In this case, neither party argued that the defendants did not have a duty to maintain the stairs outside defendant’s condominium and clear ice and snow for them. The dispute focused, instead, on whether one of the exceptions to the ongoing storm rule applied.
The plaintiff argued that defendants’ conduct created and increased the risk by not addressing the deterioration of the surface of the steps which allowed water infiltration and imperceptible freezing to occur over the surface; second, that the wrong paint was used during a recent paint job which, in plaintiff’s opinion, made the steps sleeker and harder to negotiate when wet; and, third, affixing the handrails next to the steps too far from the pedestrian pathway.
The Appellate Division noted that the plaintiff admitted that he never reached any of the steps because he fell on the landing outside his front door that morning due to the icy conditions. As for the condition of the steps, plaintiff admitted that there had been no precipitation on the days before he slipped and fell but that there was precipitation in the form of freezing rain and snow at the time of his fall. But, regardless of the condition of the steps, the plaintiff fell on the landing before he reached the steps. Therefore, the pre-existing condition of the steps did not satisfy any exception to the rule.

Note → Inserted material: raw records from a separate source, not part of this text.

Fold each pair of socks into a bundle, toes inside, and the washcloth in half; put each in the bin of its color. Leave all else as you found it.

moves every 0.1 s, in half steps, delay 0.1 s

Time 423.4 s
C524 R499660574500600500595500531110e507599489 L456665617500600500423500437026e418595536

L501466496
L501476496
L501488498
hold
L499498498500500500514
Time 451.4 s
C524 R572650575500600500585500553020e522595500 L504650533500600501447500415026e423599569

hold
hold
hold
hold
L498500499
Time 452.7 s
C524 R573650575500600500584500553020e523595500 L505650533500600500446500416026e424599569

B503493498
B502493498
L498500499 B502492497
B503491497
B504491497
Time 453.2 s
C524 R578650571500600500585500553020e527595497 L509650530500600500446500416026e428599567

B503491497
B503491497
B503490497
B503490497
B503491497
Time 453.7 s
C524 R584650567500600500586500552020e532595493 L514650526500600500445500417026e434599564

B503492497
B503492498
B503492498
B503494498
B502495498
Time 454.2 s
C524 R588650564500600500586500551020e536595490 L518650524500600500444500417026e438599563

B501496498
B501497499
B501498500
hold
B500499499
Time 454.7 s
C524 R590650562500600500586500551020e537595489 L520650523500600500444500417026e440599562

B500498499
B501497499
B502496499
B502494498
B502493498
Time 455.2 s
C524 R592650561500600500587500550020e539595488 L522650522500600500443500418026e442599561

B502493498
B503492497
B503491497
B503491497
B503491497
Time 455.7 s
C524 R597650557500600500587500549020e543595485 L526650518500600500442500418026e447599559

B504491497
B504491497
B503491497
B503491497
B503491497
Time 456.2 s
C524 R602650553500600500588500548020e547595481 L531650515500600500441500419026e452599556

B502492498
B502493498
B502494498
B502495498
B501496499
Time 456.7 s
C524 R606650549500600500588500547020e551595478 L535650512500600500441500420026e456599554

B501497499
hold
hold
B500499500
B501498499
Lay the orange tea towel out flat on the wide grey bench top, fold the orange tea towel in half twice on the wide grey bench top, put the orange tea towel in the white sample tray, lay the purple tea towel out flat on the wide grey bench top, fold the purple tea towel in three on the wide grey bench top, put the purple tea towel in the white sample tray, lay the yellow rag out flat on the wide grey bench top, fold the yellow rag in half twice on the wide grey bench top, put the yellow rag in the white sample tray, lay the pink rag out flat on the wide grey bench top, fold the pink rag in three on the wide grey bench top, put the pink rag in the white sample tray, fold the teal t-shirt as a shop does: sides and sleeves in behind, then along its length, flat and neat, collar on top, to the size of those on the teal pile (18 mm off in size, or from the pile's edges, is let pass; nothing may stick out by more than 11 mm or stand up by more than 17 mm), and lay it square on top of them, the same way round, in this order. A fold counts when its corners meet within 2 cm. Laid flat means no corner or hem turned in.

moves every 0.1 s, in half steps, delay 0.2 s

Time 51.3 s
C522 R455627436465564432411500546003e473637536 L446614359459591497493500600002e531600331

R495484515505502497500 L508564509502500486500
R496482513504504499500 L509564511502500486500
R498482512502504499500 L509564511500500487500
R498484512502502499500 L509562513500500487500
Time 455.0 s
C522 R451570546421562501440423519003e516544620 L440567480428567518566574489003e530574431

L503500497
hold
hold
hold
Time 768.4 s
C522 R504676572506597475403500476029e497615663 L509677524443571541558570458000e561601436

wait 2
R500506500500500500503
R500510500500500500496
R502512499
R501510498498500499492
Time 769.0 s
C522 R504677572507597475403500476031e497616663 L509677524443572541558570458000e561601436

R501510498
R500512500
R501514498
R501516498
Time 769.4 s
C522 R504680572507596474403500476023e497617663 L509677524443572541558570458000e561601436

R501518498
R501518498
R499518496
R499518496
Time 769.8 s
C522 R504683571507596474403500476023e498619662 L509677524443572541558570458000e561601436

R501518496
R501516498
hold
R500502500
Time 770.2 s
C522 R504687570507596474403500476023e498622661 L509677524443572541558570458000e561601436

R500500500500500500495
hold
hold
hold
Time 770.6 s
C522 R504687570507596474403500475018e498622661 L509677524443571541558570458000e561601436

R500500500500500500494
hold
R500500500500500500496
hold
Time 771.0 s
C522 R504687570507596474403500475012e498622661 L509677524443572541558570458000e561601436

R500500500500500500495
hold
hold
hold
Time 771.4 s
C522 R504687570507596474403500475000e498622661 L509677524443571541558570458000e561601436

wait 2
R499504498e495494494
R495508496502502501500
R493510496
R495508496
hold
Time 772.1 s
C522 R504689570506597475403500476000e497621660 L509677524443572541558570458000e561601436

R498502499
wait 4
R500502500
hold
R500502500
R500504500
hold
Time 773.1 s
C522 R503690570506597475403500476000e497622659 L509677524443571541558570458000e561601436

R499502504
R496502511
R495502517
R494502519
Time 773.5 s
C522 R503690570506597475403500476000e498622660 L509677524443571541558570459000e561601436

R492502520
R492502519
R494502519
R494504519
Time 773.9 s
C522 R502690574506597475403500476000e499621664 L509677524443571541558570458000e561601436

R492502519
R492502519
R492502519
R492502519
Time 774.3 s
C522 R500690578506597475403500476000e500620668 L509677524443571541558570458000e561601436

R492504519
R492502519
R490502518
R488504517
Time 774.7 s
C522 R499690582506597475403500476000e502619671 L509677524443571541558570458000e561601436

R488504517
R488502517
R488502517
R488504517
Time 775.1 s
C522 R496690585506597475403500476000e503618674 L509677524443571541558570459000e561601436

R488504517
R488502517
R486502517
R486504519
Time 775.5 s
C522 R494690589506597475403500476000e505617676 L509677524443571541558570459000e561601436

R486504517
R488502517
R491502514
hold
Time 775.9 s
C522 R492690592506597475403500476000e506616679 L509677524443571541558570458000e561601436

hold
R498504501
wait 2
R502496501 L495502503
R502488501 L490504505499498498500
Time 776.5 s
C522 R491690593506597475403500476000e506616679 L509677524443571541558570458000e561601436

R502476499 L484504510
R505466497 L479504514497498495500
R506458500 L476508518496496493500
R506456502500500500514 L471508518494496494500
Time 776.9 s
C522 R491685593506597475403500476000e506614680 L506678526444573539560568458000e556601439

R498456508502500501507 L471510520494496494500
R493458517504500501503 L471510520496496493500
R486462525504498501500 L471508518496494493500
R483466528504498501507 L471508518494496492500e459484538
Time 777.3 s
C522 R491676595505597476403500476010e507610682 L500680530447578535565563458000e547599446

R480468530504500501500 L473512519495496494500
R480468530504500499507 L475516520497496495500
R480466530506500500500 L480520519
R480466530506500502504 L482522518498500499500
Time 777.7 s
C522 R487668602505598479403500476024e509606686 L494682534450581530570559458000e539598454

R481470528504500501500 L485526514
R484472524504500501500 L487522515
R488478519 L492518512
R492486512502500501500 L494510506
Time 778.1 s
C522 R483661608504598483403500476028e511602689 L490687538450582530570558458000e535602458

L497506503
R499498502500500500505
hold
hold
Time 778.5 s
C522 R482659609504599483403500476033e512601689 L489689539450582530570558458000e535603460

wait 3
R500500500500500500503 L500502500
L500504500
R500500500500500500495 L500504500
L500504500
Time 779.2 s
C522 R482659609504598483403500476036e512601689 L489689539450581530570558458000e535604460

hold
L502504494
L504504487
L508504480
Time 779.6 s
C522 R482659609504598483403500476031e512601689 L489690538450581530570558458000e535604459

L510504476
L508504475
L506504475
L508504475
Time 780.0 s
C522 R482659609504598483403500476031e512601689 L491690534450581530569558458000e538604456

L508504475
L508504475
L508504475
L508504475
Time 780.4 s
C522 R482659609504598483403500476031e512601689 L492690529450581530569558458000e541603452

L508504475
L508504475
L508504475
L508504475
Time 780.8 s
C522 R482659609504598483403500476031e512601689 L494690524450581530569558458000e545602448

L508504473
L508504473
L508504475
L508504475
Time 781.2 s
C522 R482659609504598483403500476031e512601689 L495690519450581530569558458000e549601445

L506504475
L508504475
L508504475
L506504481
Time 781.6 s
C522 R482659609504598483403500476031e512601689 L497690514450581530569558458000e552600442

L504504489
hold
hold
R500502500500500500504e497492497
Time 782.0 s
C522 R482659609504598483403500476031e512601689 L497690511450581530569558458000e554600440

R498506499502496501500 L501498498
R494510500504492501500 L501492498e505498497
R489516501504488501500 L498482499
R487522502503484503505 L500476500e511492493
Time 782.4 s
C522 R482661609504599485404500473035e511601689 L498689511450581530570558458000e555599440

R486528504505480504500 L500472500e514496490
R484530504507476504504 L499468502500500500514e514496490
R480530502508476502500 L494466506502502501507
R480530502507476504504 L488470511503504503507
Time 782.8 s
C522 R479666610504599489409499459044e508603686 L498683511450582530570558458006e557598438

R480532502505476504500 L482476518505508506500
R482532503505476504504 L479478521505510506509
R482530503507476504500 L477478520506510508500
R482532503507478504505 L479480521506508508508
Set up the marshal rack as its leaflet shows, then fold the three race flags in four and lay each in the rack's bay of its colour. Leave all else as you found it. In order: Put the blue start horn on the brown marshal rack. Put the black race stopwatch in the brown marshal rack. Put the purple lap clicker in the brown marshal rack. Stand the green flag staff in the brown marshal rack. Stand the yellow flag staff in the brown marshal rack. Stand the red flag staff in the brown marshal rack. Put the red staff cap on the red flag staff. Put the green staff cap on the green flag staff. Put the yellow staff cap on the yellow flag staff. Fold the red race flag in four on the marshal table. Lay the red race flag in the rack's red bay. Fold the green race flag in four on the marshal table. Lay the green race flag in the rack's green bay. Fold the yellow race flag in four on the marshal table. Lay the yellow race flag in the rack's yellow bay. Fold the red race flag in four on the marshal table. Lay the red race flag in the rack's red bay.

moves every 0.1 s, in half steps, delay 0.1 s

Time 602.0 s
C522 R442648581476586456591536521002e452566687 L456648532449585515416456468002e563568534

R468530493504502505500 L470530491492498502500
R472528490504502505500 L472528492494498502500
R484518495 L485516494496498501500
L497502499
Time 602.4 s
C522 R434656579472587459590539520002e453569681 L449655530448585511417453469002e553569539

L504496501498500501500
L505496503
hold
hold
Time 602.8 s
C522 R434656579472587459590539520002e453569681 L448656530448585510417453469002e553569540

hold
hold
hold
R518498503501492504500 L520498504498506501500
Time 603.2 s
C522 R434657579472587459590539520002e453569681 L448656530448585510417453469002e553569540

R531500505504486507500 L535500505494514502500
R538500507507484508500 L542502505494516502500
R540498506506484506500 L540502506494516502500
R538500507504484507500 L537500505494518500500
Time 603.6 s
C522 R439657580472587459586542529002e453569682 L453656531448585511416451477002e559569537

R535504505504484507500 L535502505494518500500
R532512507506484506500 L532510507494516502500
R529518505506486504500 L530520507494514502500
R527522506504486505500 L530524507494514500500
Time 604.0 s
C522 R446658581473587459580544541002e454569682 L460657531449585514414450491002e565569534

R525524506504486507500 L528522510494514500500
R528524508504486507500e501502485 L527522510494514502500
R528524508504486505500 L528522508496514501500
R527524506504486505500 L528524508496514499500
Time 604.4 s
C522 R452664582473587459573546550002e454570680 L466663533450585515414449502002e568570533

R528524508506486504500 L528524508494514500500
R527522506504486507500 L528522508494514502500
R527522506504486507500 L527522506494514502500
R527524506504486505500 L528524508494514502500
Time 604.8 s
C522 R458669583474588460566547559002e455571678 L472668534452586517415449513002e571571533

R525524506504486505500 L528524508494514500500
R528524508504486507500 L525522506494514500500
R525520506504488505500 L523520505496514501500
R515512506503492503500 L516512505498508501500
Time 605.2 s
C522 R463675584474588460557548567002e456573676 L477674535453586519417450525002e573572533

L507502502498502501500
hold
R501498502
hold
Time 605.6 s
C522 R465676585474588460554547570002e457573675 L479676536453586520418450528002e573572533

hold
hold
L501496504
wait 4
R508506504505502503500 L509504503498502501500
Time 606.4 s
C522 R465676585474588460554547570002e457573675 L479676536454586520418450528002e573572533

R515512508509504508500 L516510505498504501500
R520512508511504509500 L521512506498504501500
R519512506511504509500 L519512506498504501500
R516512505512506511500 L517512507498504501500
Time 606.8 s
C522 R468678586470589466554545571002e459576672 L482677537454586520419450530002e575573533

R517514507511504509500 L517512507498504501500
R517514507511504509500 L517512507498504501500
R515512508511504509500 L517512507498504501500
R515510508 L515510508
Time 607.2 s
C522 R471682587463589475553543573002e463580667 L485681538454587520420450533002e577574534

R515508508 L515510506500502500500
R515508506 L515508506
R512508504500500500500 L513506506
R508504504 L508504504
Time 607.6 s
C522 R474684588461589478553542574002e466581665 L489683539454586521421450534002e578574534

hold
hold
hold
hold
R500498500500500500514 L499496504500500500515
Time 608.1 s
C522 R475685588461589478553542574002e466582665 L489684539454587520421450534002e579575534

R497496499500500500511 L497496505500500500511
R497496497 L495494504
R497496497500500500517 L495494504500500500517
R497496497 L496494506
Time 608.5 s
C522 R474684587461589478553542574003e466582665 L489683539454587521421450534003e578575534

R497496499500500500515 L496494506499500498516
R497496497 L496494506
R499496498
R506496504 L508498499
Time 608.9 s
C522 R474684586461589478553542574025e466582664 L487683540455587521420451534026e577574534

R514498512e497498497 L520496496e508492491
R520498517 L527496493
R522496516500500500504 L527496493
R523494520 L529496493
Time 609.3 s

As for the handrails, although plaintiff had an expert on that point, the expert report failed to provide any support for his conclusion that the handrails were too far away from the walking pathway to allow plaintiff to utilize them to stabilize himself or help him regain his balance after slipping on the ice. The Court found that it was a bare conclusion, not supported by any credible evidence on the record. Thus, the Court found it to be an inadmissible net opinion.
With respect to plaintiff’s lay opinion that the paint job made the landing more slippery, the Court also rejected that argument as satisfying one of the exceptions to the storm in progress rule. The defendants argued that an expert was needed to explain how the type of paint used made the steps more slippery. Plaintiff’s expert offered no opinion as to this assertion and the Court found that this conclusion required expert testimony. The Appellate Division found that, without an expert, the record failed to establish any nexus between the paint job and plaintiff’s fall.
For the above reasons, the Court agreed that the ongoing storm rule applied and none of the exceptions to the rule applied. Thus, the Appellate Division affirmed the trial court’s summary judgment dismissal of the lawsuit.